To begin, we have to confirm there are two types of sellers: 1) income producers and 2) sales representatives. Income producers are (or should be) paid full commission. They create value by nurturing buyer relationships and connections. Often, the products are a commodity and ubiquitous. Producers split income transactions with the house. Think real estate agents, financial advisers, traders, mortgage origination personnel, manufacturing reps, stock brokers and life insurance agents. Their costs are fully variable for the company: The more the producers sell, the more they are paid; the less they sell, the less they are paid. Note: While the payouts are variable, the payout rate is the same for all sellers.
Meanwhile, sales representatives are employees who sell their company’s unique configuration of products. Management defines sales objectives. They are paid for persuasion success. Sales representatives have a target total pay amount. This amount is split between a base pay element and a target incentive amount. This ratio is known as the pay mix. The total of the at-risk target incentive amounts creates the budget of incentive payments. As such, sales personnel are funding their own incentive program. The low performers are paying the high performers. Correctly assigned quotas ensure costs to the company are not variable. At the end of the year, the total payouts should approximate the total of at-risk target incentive amounts. The overall costs to the company are not variable.
However, payouts are fully variable to the individual seller. For both seller categories, the better sellers earn more than the lower performing sellers do.
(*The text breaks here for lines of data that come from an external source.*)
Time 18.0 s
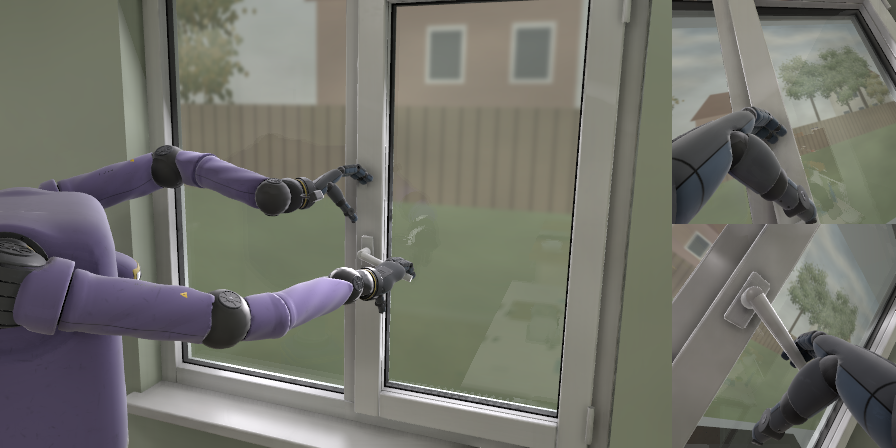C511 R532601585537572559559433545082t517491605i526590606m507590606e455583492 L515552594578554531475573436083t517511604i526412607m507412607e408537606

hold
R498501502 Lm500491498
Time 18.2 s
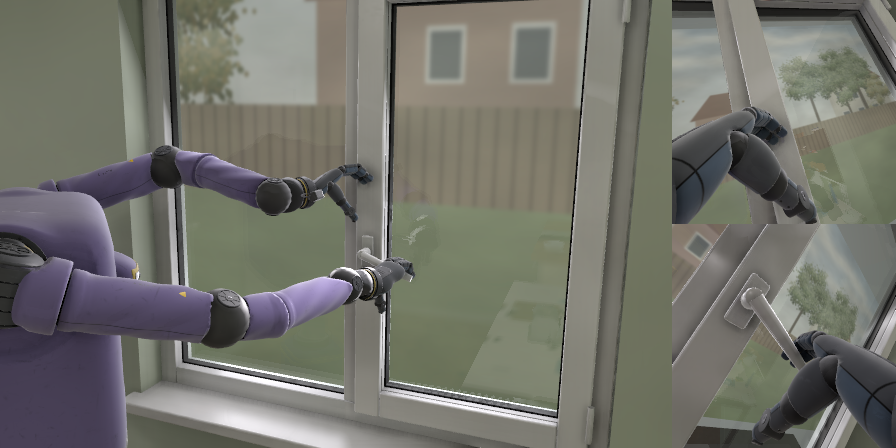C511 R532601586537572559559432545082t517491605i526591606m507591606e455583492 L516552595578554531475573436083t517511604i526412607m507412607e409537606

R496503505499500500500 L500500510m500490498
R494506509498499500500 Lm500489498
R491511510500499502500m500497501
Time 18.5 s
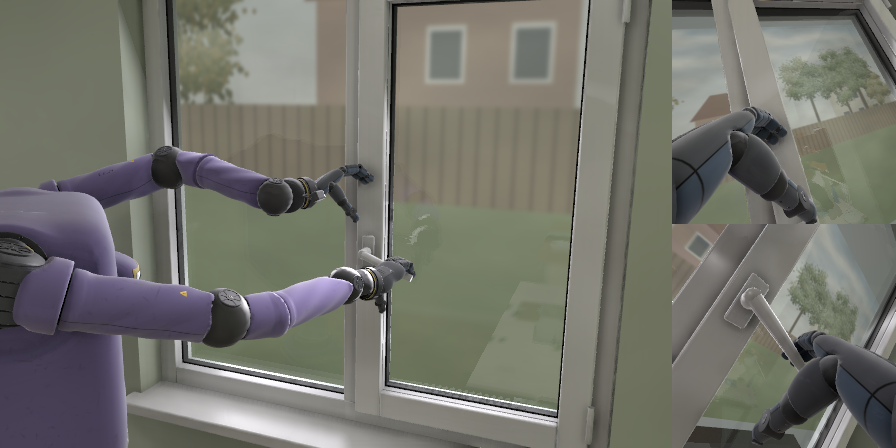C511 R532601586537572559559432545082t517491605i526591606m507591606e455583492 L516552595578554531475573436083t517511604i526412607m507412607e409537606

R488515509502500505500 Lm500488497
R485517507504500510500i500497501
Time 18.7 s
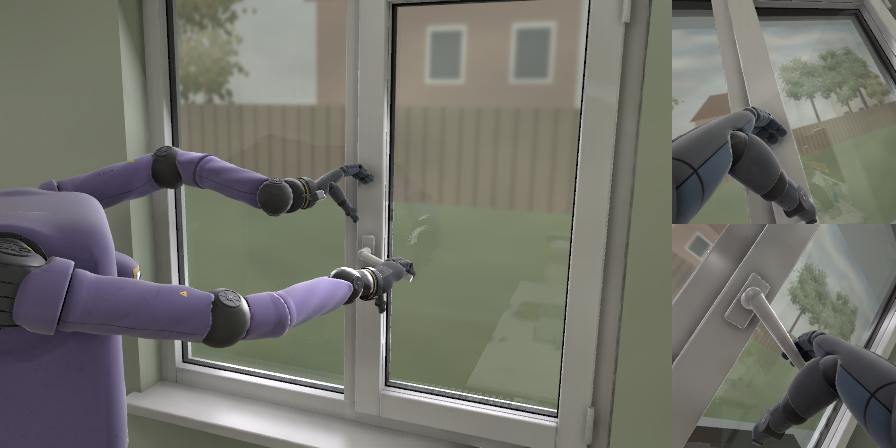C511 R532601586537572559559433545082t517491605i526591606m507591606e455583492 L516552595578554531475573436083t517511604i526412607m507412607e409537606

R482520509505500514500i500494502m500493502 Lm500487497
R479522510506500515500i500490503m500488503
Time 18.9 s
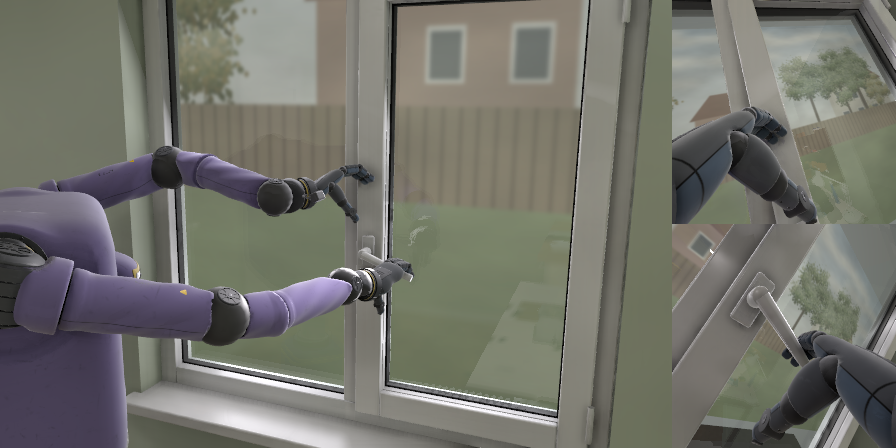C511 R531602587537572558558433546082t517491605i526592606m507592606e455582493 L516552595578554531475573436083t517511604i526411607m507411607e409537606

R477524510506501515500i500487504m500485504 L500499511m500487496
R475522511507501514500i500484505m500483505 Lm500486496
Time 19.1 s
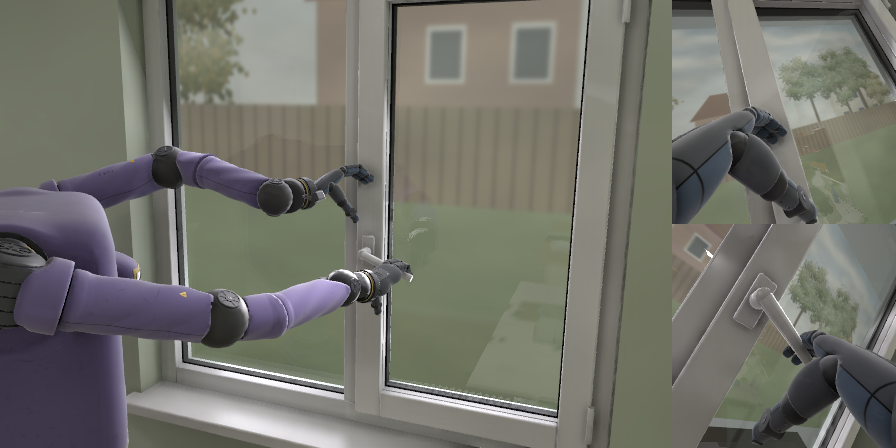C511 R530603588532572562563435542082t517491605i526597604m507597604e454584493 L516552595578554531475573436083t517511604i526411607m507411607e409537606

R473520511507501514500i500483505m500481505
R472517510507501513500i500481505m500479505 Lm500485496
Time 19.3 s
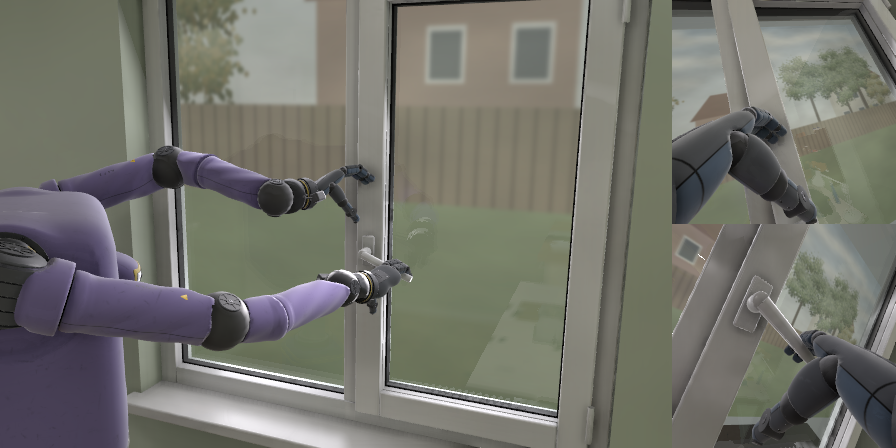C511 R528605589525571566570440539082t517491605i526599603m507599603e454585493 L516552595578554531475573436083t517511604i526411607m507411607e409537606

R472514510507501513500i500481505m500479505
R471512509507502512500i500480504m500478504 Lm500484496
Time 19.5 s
Are sales incentive costs variable for the company? For income producers, yes. For sales representatives, no. For all sellers, (ouch) yes.
A Recent Question
Question: It takes us a long time to get sales data on indirect transactions. Is there a best practice between crediting upon receipt or crediting before shipment? We currently do this and it is very process intensive and inefficient; however, we do not know if there are other options out there.
Answer: Pay on sales-out data! Yes, it takes a long time to get accurate data from channel partners. However, you have no other choice. You would not want to pay on sales-in data to the partner…this can cause “loading of the channel”—not a desirable outcome. Sorry, no easy solution around the time delay for this information. There are companies that gather this information from distributors and sell it back to manufacturers.
From the Sales Compensation Survey Database
The Alexander Group has been conducting sales compensation trends and practice surveys since 2003. Here we look at select interesting findings.
What percent of companies have a legal issue with their sales compensation plan?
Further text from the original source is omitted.